Label structure for a keras model with multiple outputs


I have a keras model that inputs a simple array and outputs two values (x and y) that belong to 5 possible categories (encoded as one-hot), with a custom loss function. I know that you have to set the loss function for each desired output value, which I did in my script.

I initialized the model like this:

inputs = keras.Input(shape=(14))
middle = layers.Dense(10,activation="relu")(inputs)
out_x = layers.Dense(5,activation="sigmoid")(middle)
out_y = layers.Dense(5,activation="sigmoid")(middle)
model = keras.Model(inputs=inputs,outputs={"x":out_x,"y":out_y})

model.compile(optimizer="adam",loss={"x":custom_loss,"y":custom_loss},metrics=["accuracy"])

I then tried to make an array of input data and labels. The labels were laid out as such:

[
    {"x":[0,0,1,0,0],"y":[1,0,0,0,0]},
    ...
]

but when I tried to use model.fit(training_data,labels) it gave me an error that was several hundreds of repetitions of the number 5 and then Make sure all arrays contain the same number of samples.

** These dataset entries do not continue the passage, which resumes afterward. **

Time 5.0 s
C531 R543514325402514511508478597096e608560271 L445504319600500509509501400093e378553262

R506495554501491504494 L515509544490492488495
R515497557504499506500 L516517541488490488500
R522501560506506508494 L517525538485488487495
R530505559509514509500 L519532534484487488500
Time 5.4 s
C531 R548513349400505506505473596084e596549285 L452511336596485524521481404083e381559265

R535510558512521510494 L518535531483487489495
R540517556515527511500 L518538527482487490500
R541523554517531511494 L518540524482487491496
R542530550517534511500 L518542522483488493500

What should my labels look like if I want my model to have multiple outputs?


Solution

    • In your code,you need to provide the labels in a dict format, where each output is associated with its corresponding label. so you have two outputs ("x" and "y"), the labels should be structured as follows:
    labels = {
        "x": [
            [0, 0, 1, 0, 0],
            ...
        ],
        "y": [
            [1, 0, 0, 0, 0],
            ...
        ]
    }
    
    • Each output label is represented as a separate list within the dict. but make that length of each list should match the number of samples in your training data.
    • To train your model using the provided labels, you can use the model.fit()
    model.fit(training_data, labels, ...)
    
    • Also to make sure that your custom loss function is compatible with the shape of your output data.